Data Sharing WebsiteA collaborative network such as DataONE consists of various members with various capabilities and resources. Its proposed participants range from individual field research stations to governmental organization (e.g., USGS, NASA, EPA). DataONE classifies these participants into users and nodes based on the level of services and fees for participating. Users are participants who will have capability to access and store datasets with no fees and nodes are the institutional-based participants who, upon joining DataONE, will have the ability to store, distribute, and coordinate datasets. DataONE itself will act as coordinating nodes that will mediate and direct the information flows and manage the connection between different member nodes. These diverse participants have different capabilities in terms of knowledge, experience, and resources. DataONE aims to connect multiple data repositories, collected and preserved by various organizations without regard to size and location.

Challenges 

Notwithstanding the many benefits of data sharing, CDSNs such as DataONE face the same challenges of most data sharing initiatives. These challenges are embedded in social, legal, economic, and political factors and fall into four broad categories: technological, organizational, legal and policy barriers, and local context.

Technological barriers to data sharing exist when data sharing entities do not have compatible data architectures and technological infrastructures or consistent data definitions and standards. Data with different formats, definitions, content, and from multiple sources are difficult and costly to integrate into a single useable data repository or to improve so they are suitable for sharing.

Social, organizational, and economic barriers such as structural conflicts, managerial practices, lack of funding, institutionalized disincentives, and professional cultures can discourage data sharing. The intense competition in scientific fields may, for example, contribute to resistance to sharing data.

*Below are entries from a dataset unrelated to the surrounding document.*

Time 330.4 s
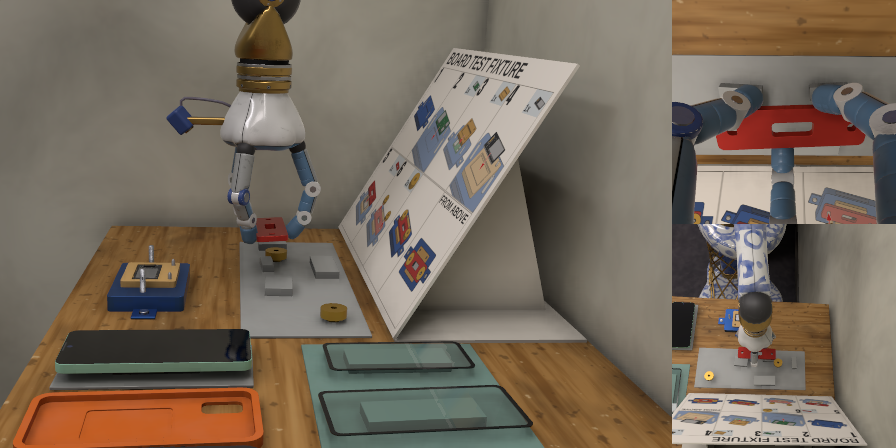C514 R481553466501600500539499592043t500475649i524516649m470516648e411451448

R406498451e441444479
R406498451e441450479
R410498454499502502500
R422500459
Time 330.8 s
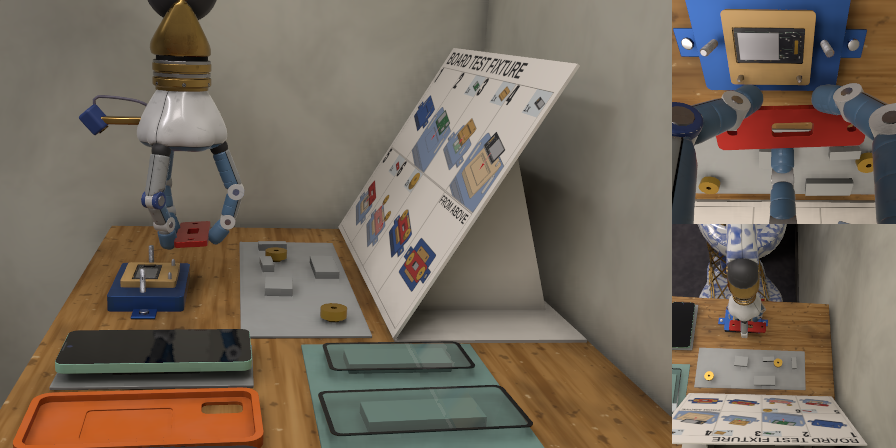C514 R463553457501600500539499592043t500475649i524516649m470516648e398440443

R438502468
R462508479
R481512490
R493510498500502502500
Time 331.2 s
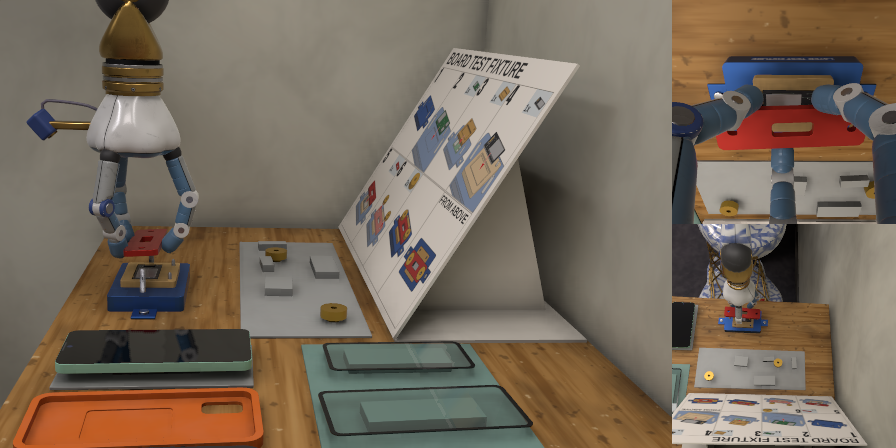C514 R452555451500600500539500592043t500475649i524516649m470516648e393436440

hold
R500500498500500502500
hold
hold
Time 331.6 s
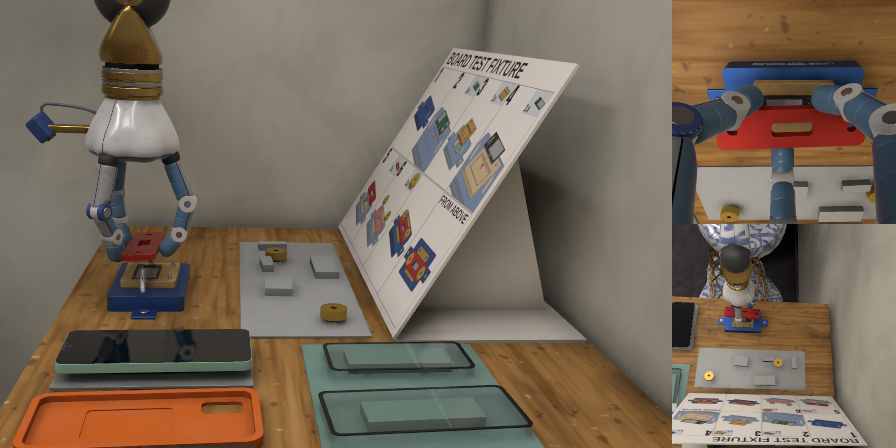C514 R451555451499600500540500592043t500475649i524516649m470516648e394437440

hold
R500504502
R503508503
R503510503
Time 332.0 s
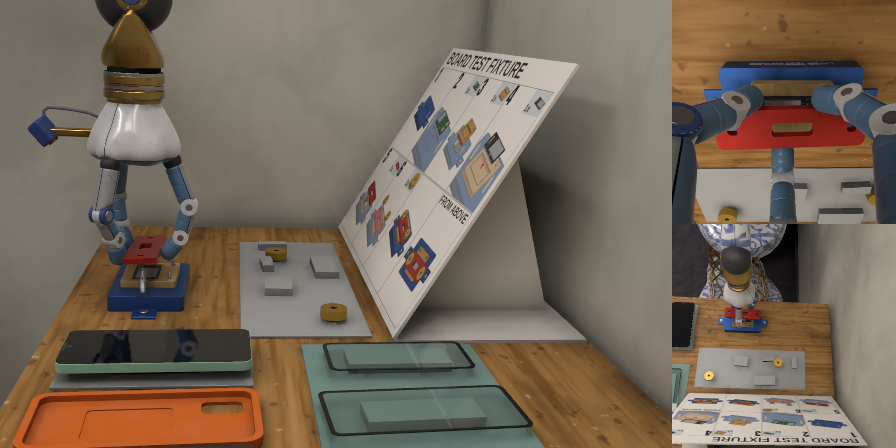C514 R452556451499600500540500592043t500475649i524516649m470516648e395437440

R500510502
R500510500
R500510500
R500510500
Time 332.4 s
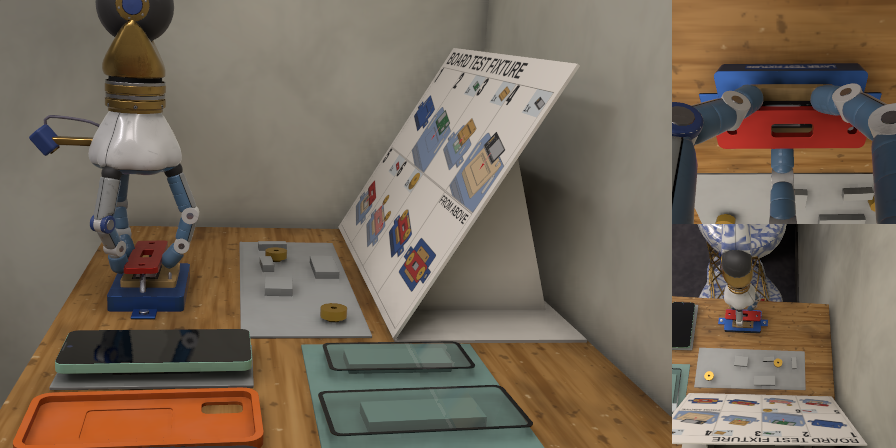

Research about scientific data sharing has shown that fear for reputational damage if data is found to be faulty or lacking in some way is a deterrent to data sharing. Another deterrent is the lack of relevant resources to prepare data for sharing and to sustain sharing mechanisms. Scientists and institutions are not often recognized or rewarded for making datasets openly available and usually can’t spare the time or resources to prepare the labor-intensive documentation necessary to share data. Arranging for outside access and storage may involve lengthy and onerous negotiations or drawn-out administrative processes.

Legal and policy frameworks created by government, funding agencies, or other regulatory bodies often complicate the process of data sharing. Legal and policy mechanisms can create a paradoxical situation in relation to data sharing and may be the greatest obstacle in building a knowledge network. On the one hand, such frameworks can enhance data sharing by ensuring proper and accountable use of data and information as well as mandating the sharing of data. On the other hand, rigidity of policies and regulations, such as those designed to address privacy concerns, served to protect, can often inhibit data sharing. Unresolved legal issues have been found to deter or restrain collaboration, even if the scientists or institutions are prepared to proceed.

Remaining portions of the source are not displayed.